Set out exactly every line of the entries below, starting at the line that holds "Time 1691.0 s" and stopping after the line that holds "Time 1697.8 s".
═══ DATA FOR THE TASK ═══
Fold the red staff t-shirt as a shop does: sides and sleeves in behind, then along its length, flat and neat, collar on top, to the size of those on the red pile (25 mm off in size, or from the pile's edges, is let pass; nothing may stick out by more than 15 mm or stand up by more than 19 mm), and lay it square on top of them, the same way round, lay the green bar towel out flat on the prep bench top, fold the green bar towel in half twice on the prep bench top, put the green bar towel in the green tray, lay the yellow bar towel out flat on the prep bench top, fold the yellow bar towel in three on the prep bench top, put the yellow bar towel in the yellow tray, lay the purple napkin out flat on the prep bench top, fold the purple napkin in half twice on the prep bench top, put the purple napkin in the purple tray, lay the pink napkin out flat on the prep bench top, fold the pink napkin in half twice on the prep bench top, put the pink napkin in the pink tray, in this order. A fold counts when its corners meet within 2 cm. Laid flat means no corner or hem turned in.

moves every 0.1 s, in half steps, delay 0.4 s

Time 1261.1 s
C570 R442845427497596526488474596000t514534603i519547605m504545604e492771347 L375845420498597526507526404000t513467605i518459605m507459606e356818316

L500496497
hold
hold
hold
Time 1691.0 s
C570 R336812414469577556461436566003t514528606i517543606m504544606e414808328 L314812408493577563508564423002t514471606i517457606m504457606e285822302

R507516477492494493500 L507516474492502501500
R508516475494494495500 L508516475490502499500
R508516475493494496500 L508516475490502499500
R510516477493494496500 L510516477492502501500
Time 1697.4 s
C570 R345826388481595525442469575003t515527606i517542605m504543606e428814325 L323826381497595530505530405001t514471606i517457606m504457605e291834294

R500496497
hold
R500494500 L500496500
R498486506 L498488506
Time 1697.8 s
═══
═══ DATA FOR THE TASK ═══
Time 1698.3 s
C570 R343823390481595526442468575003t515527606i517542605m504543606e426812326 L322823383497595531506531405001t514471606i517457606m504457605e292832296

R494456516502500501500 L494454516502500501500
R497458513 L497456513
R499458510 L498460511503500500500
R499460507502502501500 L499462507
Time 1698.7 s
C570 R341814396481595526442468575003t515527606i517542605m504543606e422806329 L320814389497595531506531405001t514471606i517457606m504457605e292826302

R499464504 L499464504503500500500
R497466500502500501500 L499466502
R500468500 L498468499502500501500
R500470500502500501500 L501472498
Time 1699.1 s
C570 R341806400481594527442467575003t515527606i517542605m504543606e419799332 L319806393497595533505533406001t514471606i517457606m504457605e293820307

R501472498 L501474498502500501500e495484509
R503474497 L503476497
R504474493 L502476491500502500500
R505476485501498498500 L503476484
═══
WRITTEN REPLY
Time 1691.0 s
C570 R336812414469577556461436566003t514528606i517543606m504544606e414808328 L314812408493577563508564423002t514471606i517457606m504457606e285822302

R507516477492494493500 L507516474492502501500
R508516475494494495500 L508516475490502499500
R508516475493494496500 L508516475490502499500
R510516477493494496500 L510516477492502501500
Time 1697.4 s
C570 R345826388481595525442469575003t515527606i517542605m504543606e428814325 L323826381497595530505530405001t514471606i517457606m504457605e291834294

R500496497
hold
R500494500 L500496500
R498486506 L498488506
Time 1697.8 s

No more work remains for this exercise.